You really ought to watch as many of those Derren Brown youtube episodes as you can. His ability to confuse people rather quickly and then lead them into outright hallucinations is both alarming and entertaining. He specializes in "alert hypnosis"; subtly confusing perfectly conscious people (i.e. not in a trance) and planting ideas that take hold because they apparently offer a way out of the confusion.

In the case of "hauntings" you don't need a hypnotist there to plant the ideas. In our culture people are programmed with those ideas as a matter of course. As I pointed out "ghost" lore is in the air, everywhere: we grow up hearing ghost stories and they're reinforced in movies and on TV and in books, by stories like yours.

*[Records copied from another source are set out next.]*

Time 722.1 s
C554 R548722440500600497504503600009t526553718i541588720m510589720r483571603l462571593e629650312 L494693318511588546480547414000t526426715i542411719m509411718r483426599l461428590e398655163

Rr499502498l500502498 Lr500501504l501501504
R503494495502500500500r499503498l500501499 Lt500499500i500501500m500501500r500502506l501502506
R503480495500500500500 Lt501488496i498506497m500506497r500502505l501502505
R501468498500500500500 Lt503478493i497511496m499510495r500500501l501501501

You don't need to be mentally ill or on drugs to hallucinate. There are many purely accidental routes to various kinds of hypnotic hallucinations. Know about phantom cell phone vibrations? :

http://www.google.com/#q=phantom+phone+vibration+&hl=en&sa=2&fp=e8d6ef47431c6a4a
 
  • #59


Ok, let me flip the script...
What would you suspect if you were a healthy, 30 year old man with no history of mental illness, 100% sober on a bright sun-lit day, in a house where you set your hammer down on the floor, 1 foot from you, then take 1 measurement with your tape measure that takes about 10 seconds, turn around to grab your hammer from the floor but it's not where you saw yourself put it...it's actually sitting 10 feet from you on the otherside of the room, and you were the only one in said room during that time?
Once, I was watching TV and eating Hot Pockets and after I was done with the first one, I reached down to get the second one, but it wasn't there. Apparently I had already eaten it, but I didn't remember grabbing it and I thought I only ate one. I was wrong.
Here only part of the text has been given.